Жена Суконникова-старшего поехала на базар в сопровождении Сеньки-кучера. Она порылась в лавках, отложила облюбованных поросят и гусей, заехала в рыбный ряд, посмотрела рыбу. Часть покупок она захватила с собою и поехала домой. Настроение у нее было радостно-озабоченное. Предстояло так много дела! И то нужно предусмотреть и это. Старик не любит, когда в чем-нибудь выходит недосмотр. Но, кажется, сегодня она сделала все, что нужно было. Подъезжая к дому, Сенька-кучер обернулся к хозяйке и с привычной своей ухмылкой сообщил:
— Рабочий народ, сказывают, вытряхать, Оксинья Анисимовна, богатых будет!
— Чего болтаешь!? — оборвала его хозяйка. — Вот скажу Петру Никифоровичу, он те покажет такие слова!
— Да я, Оксинья Анисимовна, не сам говорю — люди сказывают. Мне что? Что люди, то и я... По мне, что хочут, то и пущай делают!..
Жена прокурора Завьялова, походив по магазинам, отправлялась домой неудовлетворенная. То, чего ей надо было, в магазинах не оказалось. Значит, прав был муж, эти дни сидевший дома безвыходно, предупреждая ее, что она напрасно собирается делать обычные покупки.
— Погоди! — советовал он. — Пройдут эти беспорядки, очистим город от революционеров, сразу все в магазинах появится...
«Безобразие!» — думала жена прокурора Завьялова, подвигаясь к дому с тощим сверточком.

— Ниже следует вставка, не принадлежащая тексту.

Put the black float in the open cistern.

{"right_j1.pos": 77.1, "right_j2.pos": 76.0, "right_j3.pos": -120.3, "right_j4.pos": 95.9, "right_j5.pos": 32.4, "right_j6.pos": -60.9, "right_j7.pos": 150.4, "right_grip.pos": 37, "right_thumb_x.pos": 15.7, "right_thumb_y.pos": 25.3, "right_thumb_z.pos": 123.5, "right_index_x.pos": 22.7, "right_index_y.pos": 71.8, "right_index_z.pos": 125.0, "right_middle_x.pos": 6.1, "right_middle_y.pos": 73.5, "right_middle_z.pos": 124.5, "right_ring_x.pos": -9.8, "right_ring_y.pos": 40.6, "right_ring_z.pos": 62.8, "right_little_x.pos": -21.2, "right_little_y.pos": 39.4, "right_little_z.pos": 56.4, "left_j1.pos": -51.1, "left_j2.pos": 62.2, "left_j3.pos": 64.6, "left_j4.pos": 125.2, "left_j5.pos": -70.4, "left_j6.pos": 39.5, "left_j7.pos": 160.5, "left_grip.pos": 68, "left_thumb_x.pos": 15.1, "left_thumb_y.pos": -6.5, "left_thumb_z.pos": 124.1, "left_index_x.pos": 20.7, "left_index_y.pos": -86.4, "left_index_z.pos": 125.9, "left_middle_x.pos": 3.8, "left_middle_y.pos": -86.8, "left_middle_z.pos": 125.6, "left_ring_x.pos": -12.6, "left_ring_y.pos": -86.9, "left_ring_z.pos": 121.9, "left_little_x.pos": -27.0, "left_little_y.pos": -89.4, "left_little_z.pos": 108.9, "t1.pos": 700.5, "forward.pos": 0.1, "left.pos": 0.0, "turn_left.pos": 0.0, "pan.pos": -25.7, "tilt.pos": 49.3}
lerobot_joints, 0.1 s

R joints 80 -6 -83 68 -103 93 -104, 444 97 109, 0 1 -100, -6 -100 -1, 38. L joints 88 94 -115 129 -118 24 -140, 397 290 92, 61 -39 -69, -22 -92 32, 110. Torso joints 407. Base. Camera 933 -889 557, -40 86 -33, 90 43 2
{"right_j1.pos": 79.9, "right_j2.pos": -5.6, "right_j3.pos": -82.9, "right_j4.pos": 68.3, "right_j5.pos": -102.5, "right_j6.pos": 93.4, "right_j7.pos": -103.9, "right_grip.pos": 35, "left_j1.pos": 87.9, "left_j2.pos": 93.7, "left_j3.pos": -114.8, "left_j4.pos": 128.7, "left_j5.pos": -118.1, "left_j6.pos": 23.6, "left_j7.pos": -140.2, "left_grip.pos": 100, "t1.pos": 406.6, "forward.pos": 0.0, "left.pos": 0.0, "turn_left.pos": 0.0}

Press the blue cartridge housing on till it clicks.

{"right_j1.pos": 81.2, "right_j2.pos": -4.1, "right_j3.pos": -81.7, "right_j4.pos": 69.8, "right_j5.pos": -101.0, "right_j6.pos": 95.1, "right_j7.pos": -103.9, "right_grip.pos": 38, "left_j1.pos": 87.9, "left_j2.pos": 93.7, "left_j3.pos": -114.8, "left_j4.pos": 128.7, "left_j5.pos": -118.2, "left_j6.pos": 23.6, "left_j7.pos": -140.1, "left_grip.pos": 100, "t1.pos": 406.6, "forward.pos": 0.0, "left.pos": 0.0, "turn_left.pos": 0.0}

Не доходя до своей квартиры, она вспомнила о ребятишках, которых несколько раз навещала. Дети эти ее интересовали. Когда-то она мечтала о ребенке, но выяснилось, что детей ей не иметь. И ее тянуло к чужим детям. Особенно теперь, пред рождеством, когда в порядочных семьях принято баловать детей подарками, елкой. Она решила навестить своих маленьких знакомых.
На этот раз дети были не одни. В жарко натопленной квартирке Завьялову встретил молодой человек с насмешливыми глазами. Дети сидели у топившейся печки и вяло посмотрели на вошедшую. Молодой человек удивленно спросил:
— Вам, собственно, кого?
Завьялова направилась прямо к ребятам.
— А я, детки, вас проведать зашла! Здоровы?
Девочка застенчиво закрылась ручкой, но улыбнулась. Мальчик угрюмо отвернулся.
— Дикари вы мои! — засмеялась женщина. — А вы, — обратилась она к Самсонову, — родственник им?
— Товарищ! — насмешливо ответил Самсонов. — Боевой я им товарищ.
Завьялова неприязненно оглядела семинариста.
— Папы нет дома? — повернулась она к детям.
Вместо детей ответил Самсонов:
— Он скоро придет. Вы сообщите мне, что надо, а я ему передам.
— Я только к детям! — сухо отрезала Завьялова. — Ну, детки, я вам в рождество гостинцев принесу! Не дичитесь!..
Когда она уходила, Самсонов рассмеялся.
— Вы что? Чему вы смеетесь, молодой человек? — у дверей обернулась Завьялова.
— Филантропия! — фыркнул семинарист.
— Какой вы невежливый! — закрывая за собой дверь, пренебрежительно кинула Завьялова.
— Рождественские подарочки! Гостинцы! — глумливо передразнивал ее Самсонов... — Кто она такая, ребята, эта барыня?
Мальчик посмотрел на дверь, за которой скрылась Завьялова, и произнес:
— Тетя... Ходит. Нинке гостинцы приносила. Мне...
Печка весело гудела. На улице горело яркое солнце и искрился зернистый, пышный снег.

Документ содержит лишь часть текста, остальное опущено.